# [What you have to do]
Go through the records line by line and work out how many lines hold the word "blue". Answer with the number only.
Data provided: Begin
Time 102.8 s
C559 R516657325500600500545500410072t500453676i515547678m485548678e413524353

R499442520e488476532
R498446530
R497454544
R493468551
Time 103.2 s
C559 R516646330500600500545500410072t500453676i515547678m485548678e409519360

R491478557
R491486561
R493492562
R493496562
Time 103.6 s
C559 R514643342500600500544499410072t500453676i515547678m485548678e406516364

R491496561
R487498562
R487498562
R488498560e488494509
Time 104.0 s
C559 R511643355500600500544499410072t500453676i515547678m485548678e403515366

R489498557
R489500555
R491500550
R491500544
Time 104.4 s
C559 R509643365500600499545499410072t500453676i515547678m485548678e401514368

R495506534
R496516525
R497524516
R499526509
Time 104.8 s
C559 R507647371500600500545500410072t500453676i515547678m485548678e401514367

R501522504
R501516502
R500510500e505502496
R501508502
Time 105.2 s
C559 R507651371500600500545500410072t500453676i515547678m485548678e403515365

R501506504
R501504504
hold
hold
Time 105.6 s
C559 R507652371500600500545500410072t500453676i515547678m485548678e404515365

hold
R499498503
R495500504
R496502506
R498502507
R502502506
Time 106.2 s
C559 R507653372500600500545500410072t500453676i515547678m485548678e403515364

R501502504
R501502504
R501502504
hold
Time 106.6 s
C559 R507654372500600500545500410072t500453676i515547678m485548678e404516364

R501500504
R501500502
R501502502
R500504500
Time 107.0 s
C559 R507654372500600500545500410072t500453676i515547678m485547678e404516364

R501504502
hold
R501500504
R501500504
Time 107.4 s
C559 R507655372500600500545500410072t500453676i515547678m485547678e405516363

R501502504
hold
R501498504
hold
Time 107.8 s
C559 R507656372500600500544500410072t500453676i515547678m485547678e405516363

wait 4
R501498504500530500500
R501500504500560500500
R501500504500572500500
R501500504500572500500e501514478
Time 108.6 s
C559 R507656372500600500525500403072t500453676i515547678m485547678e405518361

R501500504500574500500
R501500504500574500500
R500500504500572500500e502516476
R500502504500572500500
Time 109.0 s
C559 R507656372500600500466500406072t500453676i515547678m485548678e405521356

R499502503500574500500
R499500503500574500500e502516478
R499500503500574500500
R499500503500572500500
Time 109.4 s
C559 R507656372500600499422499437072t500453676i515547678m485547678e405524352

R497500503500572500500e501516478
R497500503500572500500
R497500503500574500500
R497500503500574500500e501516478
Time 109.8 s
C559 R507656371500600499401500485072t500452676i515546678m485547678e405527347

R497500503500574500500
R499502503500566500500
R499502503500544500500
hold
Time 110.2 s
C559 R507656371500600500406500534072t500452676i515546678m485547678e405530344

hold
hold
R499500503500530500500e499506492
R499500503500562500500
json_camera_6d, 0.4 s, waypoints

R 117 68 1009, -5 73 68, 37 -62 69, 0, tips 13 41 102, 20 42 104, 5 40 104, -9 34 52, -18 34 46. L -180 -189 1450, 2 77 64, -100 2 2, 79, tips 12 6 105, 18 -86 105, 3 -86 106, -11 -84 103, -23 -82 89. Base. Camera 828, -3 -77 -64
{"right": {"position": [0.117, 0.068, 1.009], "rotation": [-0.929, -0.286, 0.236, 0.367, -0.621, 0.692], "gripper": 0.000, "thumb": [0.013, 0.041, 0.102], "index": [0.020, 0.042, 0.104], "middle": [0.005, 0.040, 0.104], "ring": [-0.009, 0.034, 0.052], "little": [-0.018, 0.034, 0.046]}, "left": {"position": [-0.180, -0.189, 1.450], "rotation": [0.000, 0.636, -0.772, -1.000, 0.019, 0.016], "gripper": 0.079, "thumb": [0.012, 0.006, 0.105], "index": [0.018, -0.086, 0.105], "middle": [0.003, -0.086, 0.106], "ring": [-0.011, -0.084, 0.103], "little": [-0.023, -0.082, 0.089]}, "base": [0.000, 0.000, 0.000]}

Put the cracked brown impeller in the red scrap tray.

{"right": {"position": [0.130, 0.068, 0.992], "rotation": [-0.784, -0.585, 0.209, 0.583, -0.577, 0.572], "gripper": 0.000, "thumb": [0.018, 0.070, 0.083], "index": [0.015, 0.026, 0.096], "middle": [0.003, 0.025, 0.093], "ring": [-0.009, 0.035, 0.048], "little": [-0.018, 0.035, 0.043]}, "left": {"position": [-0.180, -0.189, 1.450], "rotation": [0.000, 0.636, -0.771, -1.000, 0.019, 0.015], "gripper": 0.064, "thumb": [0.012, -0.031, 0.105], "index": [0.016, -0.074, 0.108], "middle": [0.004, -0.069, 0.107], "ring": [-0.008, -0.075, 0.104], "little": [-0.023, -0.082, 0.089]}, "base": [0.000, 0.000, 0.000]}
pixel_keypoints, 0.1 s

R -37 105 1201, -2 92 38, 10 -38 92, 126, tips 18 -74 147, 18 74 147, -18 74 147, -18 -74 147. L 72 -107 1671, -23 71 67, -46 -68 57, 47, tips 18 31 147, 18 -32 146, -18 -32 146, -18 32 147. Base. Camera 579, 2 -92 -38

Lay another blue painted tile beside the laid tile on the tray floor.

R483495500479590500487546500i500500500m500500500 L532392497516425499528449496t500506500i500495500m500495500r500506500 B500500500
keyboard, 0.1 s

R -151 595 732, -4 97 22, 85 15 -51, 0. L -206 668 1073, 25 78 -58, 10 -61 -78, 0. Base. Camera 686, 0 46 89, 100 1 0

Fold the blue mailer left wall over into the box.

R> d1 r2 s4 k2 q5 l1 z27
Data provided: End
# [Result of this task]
2